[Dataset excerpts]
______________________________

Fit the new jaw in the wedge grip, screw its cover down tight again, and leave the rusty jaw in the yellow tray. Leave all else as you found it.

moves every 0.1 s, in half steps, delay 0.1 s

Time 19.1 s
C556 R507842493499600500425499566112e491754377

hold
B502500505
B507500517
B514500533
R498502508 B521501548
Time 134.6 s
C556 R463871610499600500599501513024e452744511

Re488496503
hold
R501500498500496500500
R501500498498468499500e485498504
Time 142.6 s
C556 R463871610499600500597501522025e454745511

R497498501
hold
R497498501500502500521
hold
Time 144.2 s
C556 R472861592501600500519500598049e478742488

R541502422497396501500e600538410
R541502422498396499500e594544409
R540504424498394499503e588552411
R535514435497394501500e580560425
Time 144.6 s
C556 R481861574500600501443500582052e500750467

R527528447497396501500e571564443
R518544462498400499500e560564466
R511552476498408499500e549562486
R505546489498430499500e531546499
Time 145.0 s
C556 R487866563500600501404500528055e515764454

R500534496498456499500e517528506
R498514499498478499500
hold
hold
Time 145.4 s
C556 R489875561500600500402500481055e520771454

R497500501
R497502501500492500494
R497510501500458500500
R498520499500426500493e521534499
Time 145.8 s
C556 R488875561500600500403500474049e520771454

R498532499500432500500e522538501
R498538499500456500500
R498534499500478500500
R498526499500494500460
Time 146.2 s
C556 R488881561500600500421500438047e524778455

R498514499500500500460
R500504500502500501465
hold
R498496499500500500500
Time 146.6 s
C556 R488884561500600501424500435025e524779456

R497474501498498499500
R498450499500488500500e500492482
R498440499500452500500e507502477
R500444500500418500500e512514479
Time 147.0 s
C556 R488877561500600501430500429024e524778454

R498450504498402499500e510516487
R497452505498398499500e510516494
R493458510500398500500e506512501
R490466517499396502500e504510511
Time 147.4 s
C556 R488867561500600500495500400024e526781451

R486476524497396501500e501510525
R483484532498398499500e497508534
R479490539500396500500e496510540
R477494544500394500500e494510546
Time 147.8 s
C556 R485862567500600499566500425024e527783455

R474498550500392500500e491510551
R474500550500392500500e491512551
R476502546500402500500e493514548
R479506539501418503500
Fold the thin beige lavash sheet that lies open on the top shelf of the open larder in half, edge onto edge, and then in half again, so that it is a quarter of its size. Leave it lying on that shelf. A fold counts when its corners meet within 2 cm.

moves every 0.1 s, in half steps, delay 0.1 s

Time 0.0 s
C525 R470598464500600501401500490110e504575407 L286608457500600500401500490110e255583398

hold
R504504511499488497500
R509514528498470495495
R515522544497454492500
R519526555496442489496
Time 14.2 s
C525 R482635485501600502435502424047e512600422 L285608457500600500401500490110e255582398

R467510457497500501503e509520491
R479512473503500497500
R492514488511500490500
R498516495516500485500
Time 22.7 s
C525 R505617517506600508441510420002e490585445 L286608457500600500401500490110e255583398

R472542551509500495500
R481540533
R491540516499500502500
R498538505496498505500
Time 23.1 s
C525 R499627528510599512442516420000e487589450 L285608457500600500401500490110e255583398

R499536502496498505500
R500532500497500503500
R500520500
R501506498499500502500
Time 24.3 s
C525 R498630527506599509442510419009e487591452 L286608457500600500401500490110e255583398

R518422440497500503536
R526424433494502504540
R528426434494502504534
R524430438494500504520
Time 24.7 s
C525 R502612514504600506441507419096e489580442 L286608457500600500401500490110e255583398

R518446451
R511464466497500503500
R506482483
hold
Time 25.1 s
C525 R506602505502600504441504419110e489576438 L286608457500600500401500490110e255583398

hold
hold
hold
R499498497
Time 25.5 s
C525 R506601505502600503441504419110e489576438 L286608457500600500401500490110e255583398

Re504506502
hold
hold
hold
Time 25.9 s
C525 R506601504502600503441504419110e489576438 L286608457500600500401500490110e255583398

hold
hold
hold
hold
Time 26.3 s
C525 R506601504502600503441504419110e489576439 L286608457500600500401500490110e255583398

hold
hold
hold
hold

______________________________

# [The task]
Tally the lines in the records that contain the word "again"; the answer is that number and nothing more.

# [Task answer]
2